The Antiplanner is a forester and economist with more than fifty years of experience critiquing government land-use and transportation plans.

8 Responses to Portland Attracts the Creative Class by Increasing Congestion and Demolishing Neighborhoods

  1. Tombdragon says:

    Just to set the record straight. I205 was opened in the early to mid 80’s, and another lane was added soon after. I84 was widened, lanes added, and entrances eliminated – which turned out to work better – in the mid 1980’s with the installation of Light Rail along side. So capacity was added. When we voted for light rail – only once – it was with the understanding that the traffic corridors added would mean adding motor vehicle capacity at the same time. Unfortunately that hasn’t been the case with the installation if Interstate Light Rail – which reduced capacity along Interstate Avenue, and for the most part diverted traffic to I5 increasing congestion on the norther part of I5.

  2. FrancisKing says:

    “So it took another Oregonian reporter, Andrew Theen, to make the brilliant discover that Portland highways really are at or above capacity.”

    The data should not be a state secret The real-time HCM Level of Service (LOS) data should be presented on a web-site for all to see. The format should be a map, where each junction is represented by a coloured circle & a letter within it, eg:

    LOS A – ‘A’ on dark green background
    LOS B – ‘B’ on light green background
    LOS C – ‘C’ on yellow background
    LOS D – ‘D’ on light orange background
    LOS E – ‘E’ on dark orange background
    LOS F – ‘F’ on red background

    The traffic flows are recorded, put through an algorithm, and out come the LOS.

  3. FrancisKing says:

    “Some Portland-area suburbs are using impact fees (known locally as system development charges) on every new home to help pay for transportation. ”
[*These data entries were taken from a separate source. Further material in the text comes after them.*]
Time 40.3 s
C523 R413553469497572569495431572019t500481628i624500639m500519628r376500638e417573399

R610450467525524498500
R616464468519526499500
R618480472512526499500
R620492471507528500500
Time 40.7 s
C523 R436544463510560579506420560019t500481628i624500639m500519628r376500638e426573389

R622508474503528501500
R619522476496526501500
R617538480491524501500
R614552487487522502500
    The unfairness is that the early birds can put their cars on the road for free, whereas latecomers have to pay for the damage that they do.

  4. JimKarlock says:

    Of course cars do little damage to roads because they are so light.
    The most damaging vehicles on city streets are buses, followed by trucks.
    Unlike buses cars and trucks pay their own way through user fees/taxes.

  5. P.O.Native says:

    Imagine how much more vibrant Portland would be now if the $5 Billion dollars wasted on 18th century light rail and street cars had been spent on our real transportation system, our surface streets, freeways and bus system. Our transportation system would be state of the art. The Mt. Hood freeway would exist and all major roads would be 6 lanes with a turn lane and bike lanes. Portland’s embarrassing Rose Garden I-5 bottle neck would have been fixed years ago. Emergence vehicles could get to you super fast if needed. Commercial and domestic traffic would flow smoothly, quickly and safely with little squeezed onto neighborhood streets that were all paved, even during rush hour. Getting to work, home and errands would be a breeze.
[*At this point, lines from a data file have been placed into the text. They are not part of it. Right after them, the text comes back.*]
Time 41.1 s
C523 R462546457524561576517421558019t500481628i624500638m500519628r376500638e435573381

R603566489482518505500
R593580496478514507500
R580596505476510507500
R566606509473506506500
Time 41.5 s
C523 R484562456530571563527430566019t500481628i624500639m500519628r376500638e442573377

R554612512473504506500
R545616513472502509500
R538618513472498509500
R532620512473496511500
    Instead our car loathing, left wing wacko leaders have our real transportation system decay ridden, out dated and under capacity and that hurts all of us no matter how you choose to get to where you need too be.
    Clearly, government has had enough money to do the right thing to our transportation system all along.
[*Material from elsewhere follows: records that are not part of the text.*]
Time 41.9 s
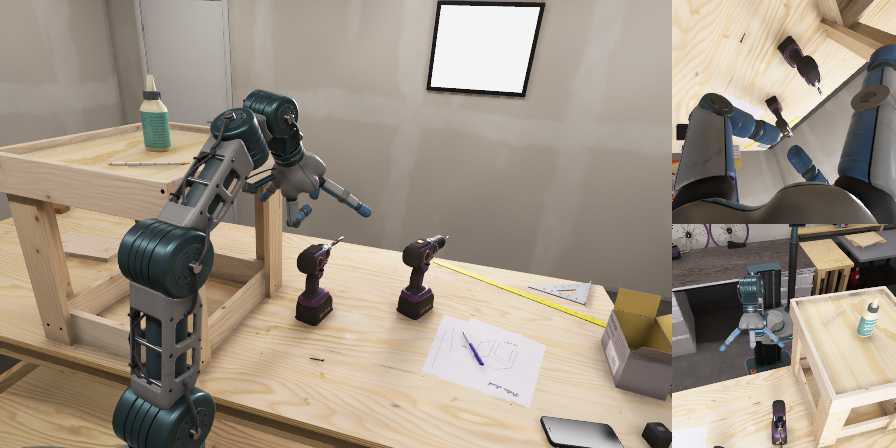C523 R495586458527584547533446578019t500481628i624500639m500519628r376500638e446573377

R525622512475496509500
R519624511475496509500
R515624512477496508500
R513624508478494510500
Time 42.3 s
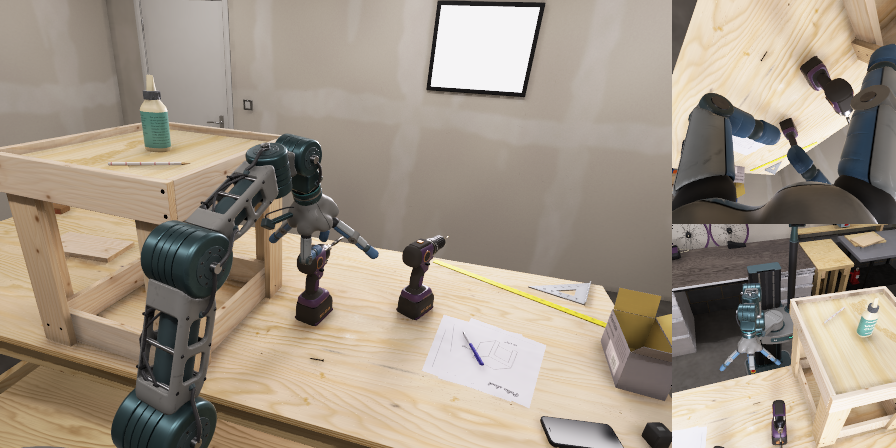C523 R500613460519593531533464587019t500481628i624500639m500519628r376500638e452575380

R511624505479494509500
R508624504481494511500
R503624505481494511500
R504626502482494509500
  6. C. P. Zilliacus says:

    The Antiplanner wrote:

    It’s no wonder, since Portland and Oregon have added virtually no new road capacity since the 1970s, when the region’s population was about half what it is today. Although officials complained to Theen that new capacity was too expensive, the region hasn’t hesitated to spend roughly $5 billion on light-rail lines that carry an insignificant share of the region’s traffic.

    How’s about hardening bridges and other structures around the Portland Metro “service area” against the (apparently inevitable) Cascadia Subduction Zone magnitude 9.0 earthquake (described in some detail in a pretty chilling New Yorker article here)?

    Would that by chance make a lot more sense than building or expanding choo-choo train projects in various configurations?

  7. metrosucks says:

    How’s about hardening bridges and other structures around the Portland Metro “service area” against the (apparently inevitable) Cascadia Subduction Zone magnitude 9.0 earthquake (described in some detail in a pretty chilling New Yorker article here)?

    Speaking of that, CP, for the first time ever, when I was in Portland yesterday, I saw a project underway to seismically reinforce an overpass (Barbur Blvd over I-5) by adding column jackets to the support pillars. Have seen many of these retrofits in Seattle (especially the extensive I-5 overpasses & bridges around downtown Seattle), but probably not nearly enough are completed.

  8. sprawl says:

    The new study says we are “are at or above capacity.” which only supports the old study that projected if we did no build the West Side Bypass, our roads would be gridlocked, on the bridges on the Columbia River.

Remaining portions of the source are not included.